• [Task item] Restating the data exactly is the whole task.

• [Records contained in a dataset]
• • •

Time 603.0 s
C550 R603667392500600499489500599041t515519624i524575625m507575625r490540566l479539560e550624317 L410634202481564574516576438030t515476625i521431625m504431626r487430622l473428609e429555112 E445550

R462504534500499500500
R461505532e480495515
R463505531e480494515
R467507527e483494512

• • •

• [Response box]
Time 603.0 s
C550 R603667392500600499489500599041t515519624i524575625m507575625r490540566l479539560e550624317 L410634202481564574516576438030t515476625i521431625m504431626r487430622l473428609e429555112 E445550

R462504534500499500500
R461505532e480495515
R463505531e480494515
R467507527e483494512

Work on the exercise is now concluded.